Se abrazó al tronco e intentó ocultar su cuerpo con la rama en la que se sentaba, así inmóvil se quedó por eternos minutos. Mientras tanto, el sonido del hacha partiendo madera se hacía incesante. Tronó una y otra vez, hasta que a solo un par de varas de distancia al pino en el que se encontraba, otro cayó tras un sonoro chiflido de alguien a quien no pudo identificar. El perro que tampoco había parado de ladrar, ahora gruñía y se oía cada vez más cerca. En poco rato, ya lo tuvo a los pies del pino sobre el que se ocultaba. Era un tremendo canino de más de seis palmos, que gruñía y olfateaba incesantemente.

—¿Qué ha' agarra'o Aranta? —se oyó la voz gruesa de un hombre, que se acercaba hasta la perra— ¿Otro 'orro nivero, 'eguro?

«Habla un Meridional horrible, ¿Será un hombre, aquí en Norte Blanco?», Lidias intentaba dilucidar alguna pista de aquel extraño, sin embargo, sólo podía oír su voz más no se atrevía a echar un ojo, notando que estaba exactamente bajo la rama dónde yacía encaramada.

La perra comenzó a ladrar y a arañar el tronco, gruñía enfurecida, lo cual horrorizó sobremanera a Lidias. «¡Dioses, mi orina!».

—Deja ya, Aranta —El varón echó un chiflido y resopló—. Menu'o oron'o, ¿Quiere que 'o lo eche a'jo?

Debajo del pino, aquel hombre golpeó con la cacha de su hacha el grueso tronco. Parecía dispuesto a talarlo, mas de improviso se detuvo. Notó la humedad bajando por la corteza y miró hacia arriba en busca de un incierto, alzó el hacha preparándose para un posible ataque. Mientras la perra Aranta, no cesaba de gruñir. Entre tanto, Lidias aguantó la respiración; no sabía si desde abajo podían verla, si la gruesa rama era suficiente para cubrirla.

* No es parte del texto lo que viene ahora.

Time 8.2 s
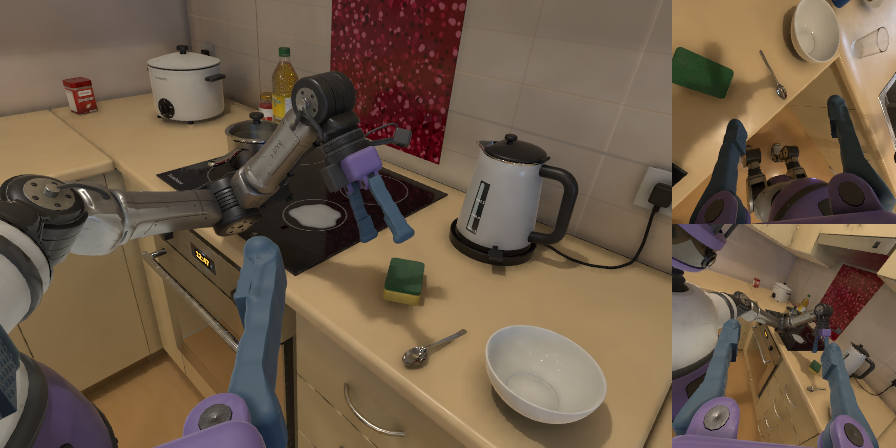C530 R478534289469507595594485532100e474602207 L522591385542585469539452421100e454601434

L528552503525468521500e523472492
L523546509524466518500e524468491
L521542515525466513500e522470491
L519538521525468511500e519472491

No lo vio venir, sólo el duro golpe en su cabeza, perdió el equilibrio, alcanzó a ver que sangraba cuando tocó se tocó con sus manos la nuca y luego cayó de la rama lánguida y totalmente entregada. El frío abrazo de la nieve fresca en su espalda, la recibió con la crueldad de una decena de azotes. Alcanzó a ver al enorme mastín acercarse corriendo a ella y a oír el potente chiflido del hombre que había lanzado el peñasco. El resto se perdió entre lo empañado de su mirada y la oscuridad a la que precedió.